The dinar is 3.5% stronger against the Euro than a year ago, 1.1% stronger than a month ago, and 3.6% stronger than at the beginning of this year.

Observing the movement of the average exchange rate of the Euro during 2017, many have rightly wondered - what is going on with this currency?

The Euro has been in constant decline since April, i.e., the domestic currency is constantly getting stronger compared to foreign currencies. The dinar is 3.5% stronger against the Euro than a year ago, 1.1% stronger than a month ago, and 3.6% stronger than at the beginning of this year.

Pad evra u 2017

The strength of a currency is usually influenced by 3 basic parameters:

Home economy strength in international relations

The Ministry of Finance and the National Bank of Serbia, as well as relevant international financial institutions, expect that the real GDP growth of Serbia in 2017 will amount to 3.2-3.6%, and that this trend will even accelerate in the forthcoming two years.
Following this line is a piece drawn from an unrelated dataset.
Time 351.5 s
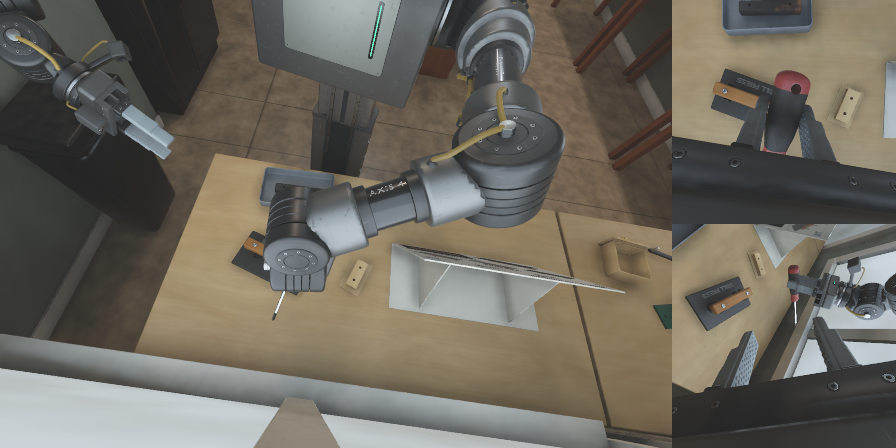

Exports, expressed in euros, grew at the rate of 13.6%, slightly more than imports, which grew by 12.9%. The consolidated budget deficit in 2017 will fall to just 1.1% % of GDP (SOURCE Chamber of Commerce and Industry of Serbia). The EU estimates that its economy will grow by only 1.8-1.9% in 2017.

This demonstrates that the economic indicators are slightly improving, which affects the strengthening of confidence in the domestic currency.

Inflation rate

The inflation rate in Serbia of around 3% at an annual level is expected, which is not much higher than the one expected in the euro zone - 1.5-1.6%. The low price of oil shall also affect the low rate of inflationary expectations.

Supply and demand on the foreign currency exchange market

Winners and losers

The growth of the dinar will make some people happy, and some people not. It will be easier for users of euro-indexed loans (from individuals, through companies, to the state) whose installments calculated in RSD will decrease, as well as for recipients of wages that are not indexed in foreign currency. Importers are also winners, as they will be able to buy the foreign currency needed for import cheaper.

The losers are exporters (which is not good), since they will receive much less dinars from the National Bank of Serbia for the euros they earned than they expected, employees whose salaries are indexed in euros and guest workers who may think that the strengthening of the domestic currency was artificially induced in order to cheaply buy foreign currency from them.